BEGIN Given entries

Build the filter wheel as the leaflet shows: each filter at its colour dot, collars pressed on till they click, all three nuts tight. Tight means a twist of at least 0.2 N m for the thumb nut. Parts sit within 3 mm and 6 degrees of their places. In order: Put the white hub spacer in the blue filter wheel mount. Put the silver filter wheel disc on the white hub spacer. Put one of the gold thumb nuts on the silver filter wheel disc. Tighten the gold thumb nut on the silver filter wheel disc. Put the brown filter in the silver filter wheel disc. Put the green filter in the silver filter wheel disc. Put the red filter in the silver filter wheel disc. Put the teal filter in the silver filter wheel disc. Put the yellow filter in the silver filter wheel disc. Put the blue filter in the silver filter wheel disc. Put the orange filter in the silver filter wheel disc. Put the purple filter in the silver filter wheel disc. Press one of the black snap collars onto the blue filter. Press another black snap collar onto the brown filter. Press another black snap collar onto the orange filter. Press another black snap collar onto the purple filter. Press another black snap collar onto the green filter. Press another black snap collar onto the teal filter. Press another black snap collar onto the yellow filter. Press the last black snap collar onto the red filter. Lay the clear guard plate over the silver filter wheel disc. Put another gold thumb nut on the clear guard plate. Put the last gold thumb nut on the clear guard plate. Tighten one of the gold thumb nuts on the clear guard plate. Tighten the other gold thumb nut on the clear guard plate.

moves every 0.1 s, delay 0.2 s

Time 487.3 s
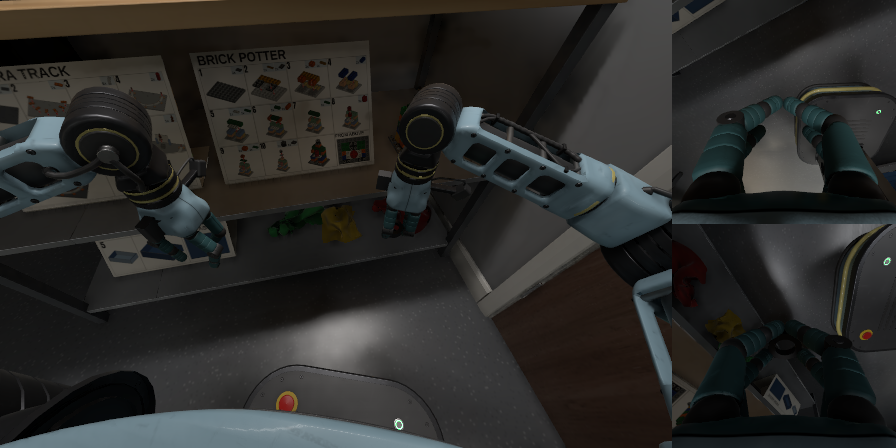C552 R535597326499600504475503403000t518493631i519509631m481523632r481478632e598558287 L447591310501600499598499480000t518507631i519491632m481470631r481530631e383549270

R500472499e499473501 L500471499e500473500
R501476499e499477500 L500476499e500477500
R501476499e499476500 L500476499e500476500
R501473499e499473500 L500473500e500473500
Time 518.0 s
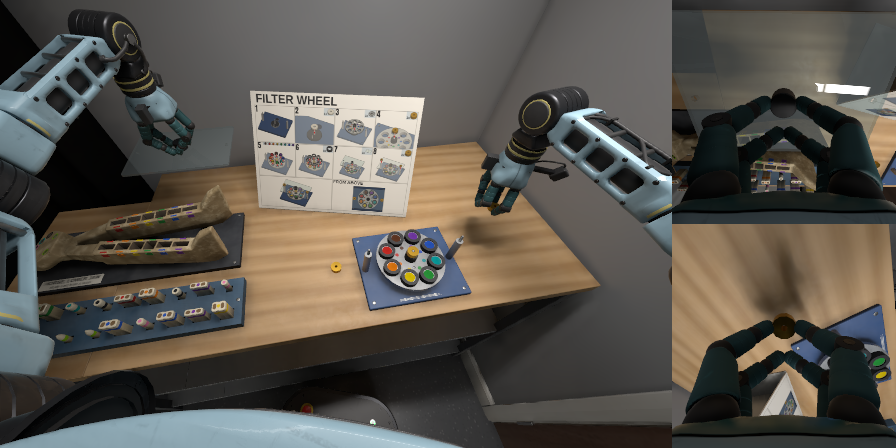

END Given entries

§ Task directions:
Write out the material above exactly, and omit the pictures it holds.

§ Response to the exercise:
Build the filter wheel as the leaflet shows: each filter at its colour dot, collars pressed on till they click, all three nuts tight. Tight means a twist of at least 0.2 N m for the thumb nut. Parts sit within 3 mm and 6 degrees of their places. In order: Put the white hub spacer in the blue filter wheel mount. Put the silver filter wheel disc on the white hub spacer. Put one of the gold thumb nuts on the silver filter wheel disc. Tighten the gold thumb nut on the silver filter wheel disc. Put the brown filter in the silver filter wheel disc. Put the green filter in the silver filter wheel disc. Put the red filter in the silver filter wheel disc. Put the teal filter in the silver filter wheel disc. Put the yellow filter in the silver filter wheel disc. Put the blue filter in the silver filter wheel disc. Put the orange filter in the silver filter wheel disc. Put the purple filter in the silver filter wheel disc. Press one of the black snap collars onto the blue filter. Press another black snap collar onto the brown filter. Press another black snap collar onto the orange filter. Press another black snap collar onto the purple filter. Press another black snap collar onto the green filter. Press another black snap collar onto the teal filter. Press another black snap collar onto the yellow filter. Press the last black snap collar onto the red filter. Lay the clear guard plate over the silver filter wheel disc. Put another gold thumb nut on the clear guard plate. Put the last gold thumb nut on the clear guard plate. Tighten one of the gold thumb nuts on the clear guard plate. Tighten the other gold thumb nut on the clear guard plate.

moves every 0.1 s, delay 0.2 s

Time 487.3 s
C552 R535597326499600504475503403000t518493631i519509631m481523632r481478632e598558287 L447591310501600499598499480000t518507631i519491632m481470631r481530631e383549270

R500472499e499473501 L500471499e500473500
R501476499e499477500 L500476499e500477500
R501476499e499476500 L500476499e500476500
R501473499e499473500 L500473500e500473500
Time 518.0 s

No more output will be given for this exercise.